Because I think without this training, like, what you do with your clients around that direct presence and practicing throughout the day, it's like, if we're not practicing that throughout the day and that's not becoming part of our life around directly present to the sensations Right. When we get to the bedroom, that same thing that's happening all day to keep our mind wandering all over the places, it's gonna happen in the bedroom naturally because Absolutely.
Like you said, we haven't practiced that that muscle. So then what about the other ways of really helping with this, you know, this discrepancy and these three ends? Can you talk more about those? Yeah. So the very first piece is that getting that direct pathway open through being in the body. And, one thing I wanna say too is we tend to think of sex as a doing. Like, we're trying to get to this activity or get to the doing of the thing, the kissing, the touching, the penetration, whatever.
And what we what really helps is just getting out of this idea that's doing. It's not about getting to some particular thing. If we can slow down and do the noticing part really well first, that's where pleasure and arousal start to open up and expand. So pleasure expands from where we already find it in the body, not from where we try to tell it to go. So to answer your question, next piece, once we get that noticing and we get good at that skill is to name.
So this is about learning to name, not just naming what I notice, but also when I'm able to notice, I can start to identify what do I want, what do I need, what do I not want, What am I willing to do or not do? So we start to have this finer level of discernment from that connection to our own, direct pathway of pleasure in the body. And then we can start to name it. And when we get that, then we're we're now clear.
So I can either, you know, I can either name it within myself what I would need right now. Oh, I'm noticing that I need to slow down or I need to breathe more deeply, or I might need to hear certain words from my partner. Like, I can then advocate for that need or that desire.

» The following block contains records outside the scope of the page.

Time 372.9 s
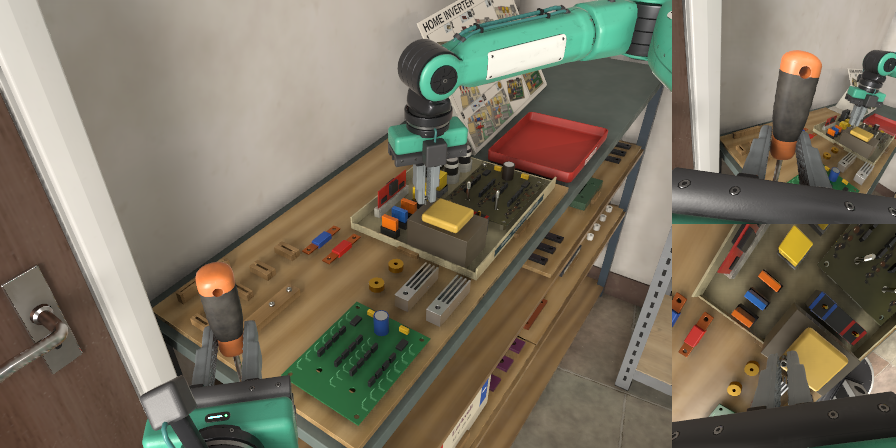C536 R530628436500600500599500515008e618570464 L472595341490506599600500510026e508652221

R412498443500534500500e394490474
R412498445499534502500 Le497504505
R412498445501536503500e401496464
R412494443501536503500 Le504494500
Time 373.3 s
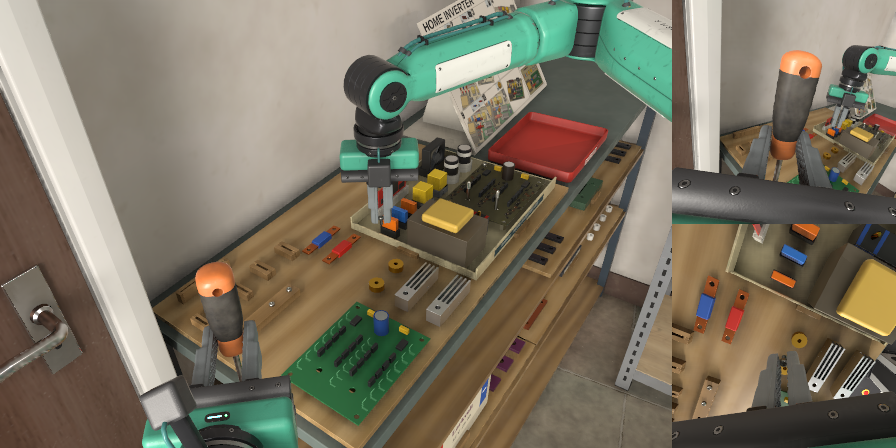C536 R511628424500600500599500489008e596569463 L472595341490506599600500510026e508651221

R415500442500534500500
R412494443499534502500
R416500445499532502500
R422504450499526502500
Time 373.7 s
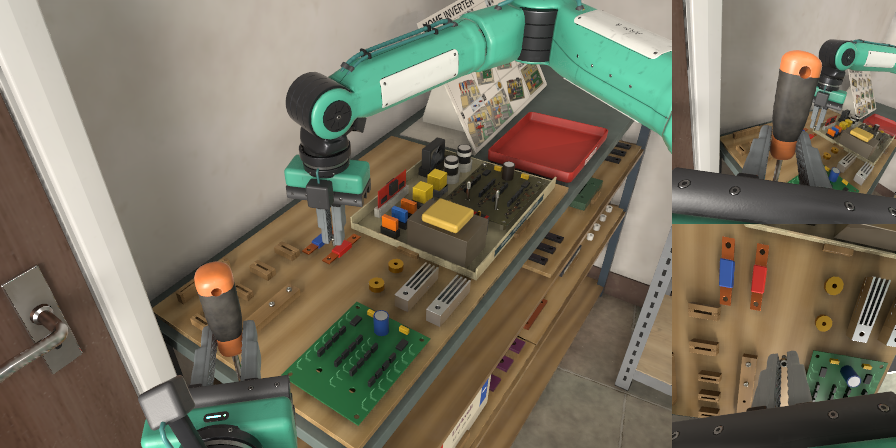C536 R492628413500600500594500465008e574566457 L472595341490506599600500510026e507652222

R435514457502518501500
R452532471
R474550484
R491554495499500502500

So there's that piece internally, but we can also go relationally. Maybe there's something that I need my partner or want my partner to do or something I would like to do to my partner.

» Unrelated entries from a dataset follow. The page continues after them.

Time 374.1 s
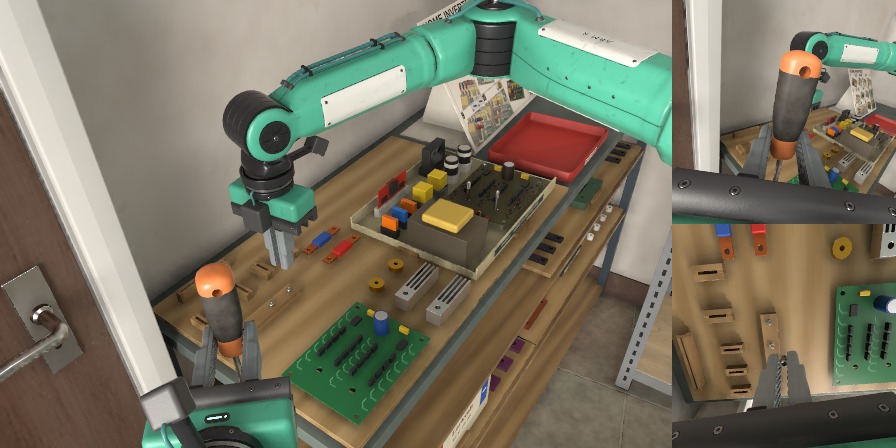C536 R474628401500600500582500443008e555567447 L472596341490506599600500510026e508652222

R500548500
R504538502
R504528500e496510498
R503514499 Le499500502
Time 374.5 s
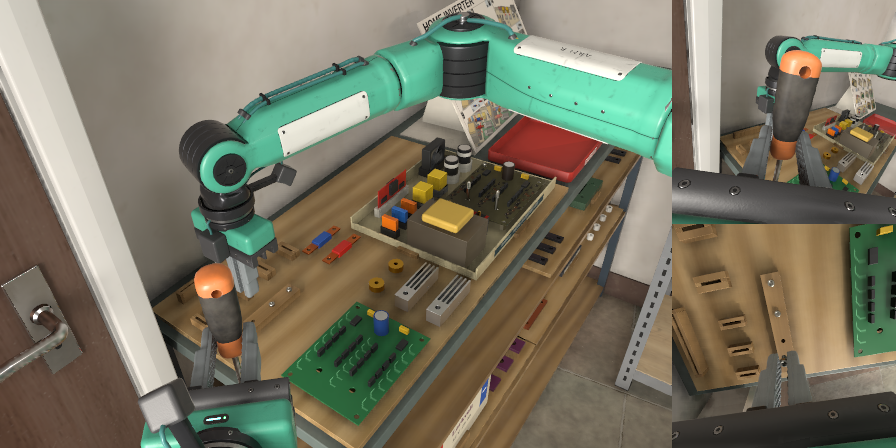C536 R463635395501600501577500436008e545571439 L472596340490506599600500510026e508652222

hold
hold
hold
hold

So we can start to bring that into the relational space. That's the second n, which leads, you know, sort of organically to what's the third n. Right? The third n is that negotiate part. So negotiate is where either, negotiating for myself, advocating for a desire or need that I can either give to myself, or relationally, working out that with my partner. And there's so many ways to do this. We can do it very directly, verbally.
There's also ways to do negotiation where we're not using words at all. Usually, when I'm working with a couple, we're or or an individual client, we're working with using words because I think that we can't really give that piece up until we have gotten really good at it. But there's lots of ways to do that negotiating dance where it might not even involve the use of explicit direct words.

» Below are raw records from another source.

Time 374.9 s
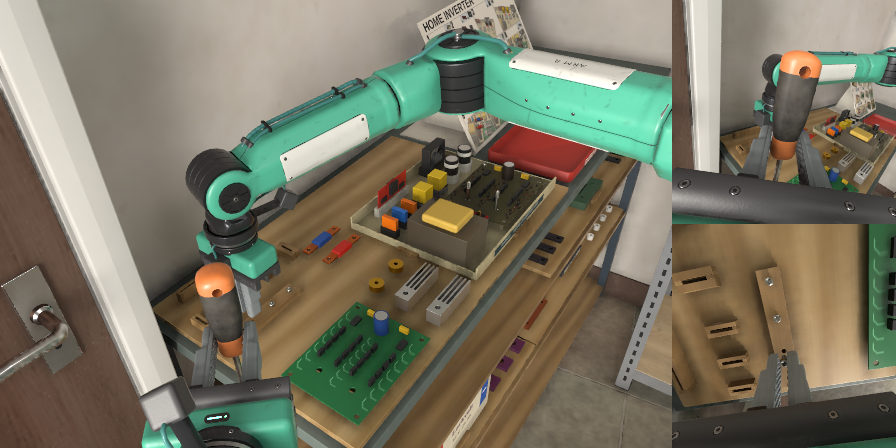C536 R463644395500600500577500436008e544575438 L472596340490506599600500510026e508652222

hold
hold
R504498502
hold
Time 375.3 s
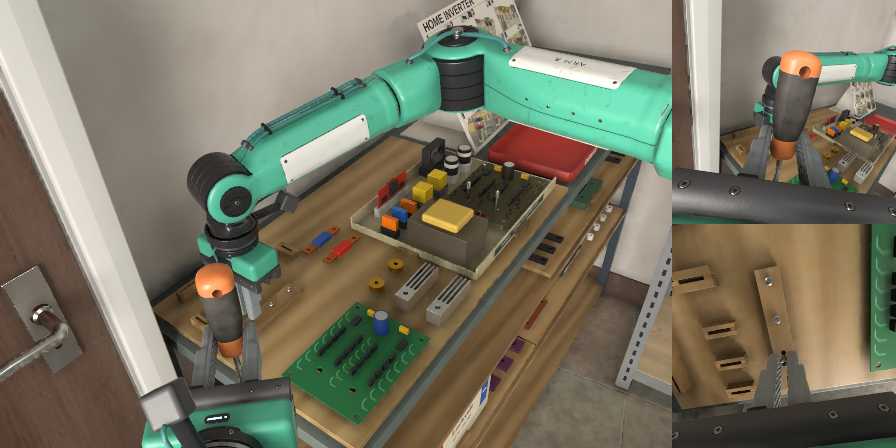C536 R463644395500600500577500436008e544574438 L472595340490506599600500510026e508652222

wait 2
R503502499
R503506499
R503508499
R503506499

But learning how to do that directly in a way that your partner can hear it and you can hear it and there's no, like, terrible reactions that happen, that's where the clarity is created. And when there's clarity, there is connection and there is confidence. So how do you in, like, that then negotiate standpoint? Because I feel like that's such a critical part, right, in the couples and the interrelational.
How do you coach people to begin to have those conversations when like, one of the things that I've seen in studies around these kind of conversations is, like, anytime we have conflict conversation and really and research, there's three threats, the threat to the self, the threat to the partner, the threat to the relationship. And then in sex, it's interesting in in conversations around sex.
Out of those three threats, the one that is, like, the biggest threat in studies is the threat to oneself. So, like, okay. I'm gonna say to my partner, hey. I'm gonna negotiate and make this request around my need. Then the threat to the individual is actually the biggest thing from the standpoint of, like, the ego and all these things. Right? Because we all wanna provide pleasure to our partner, but, you know, like, innately.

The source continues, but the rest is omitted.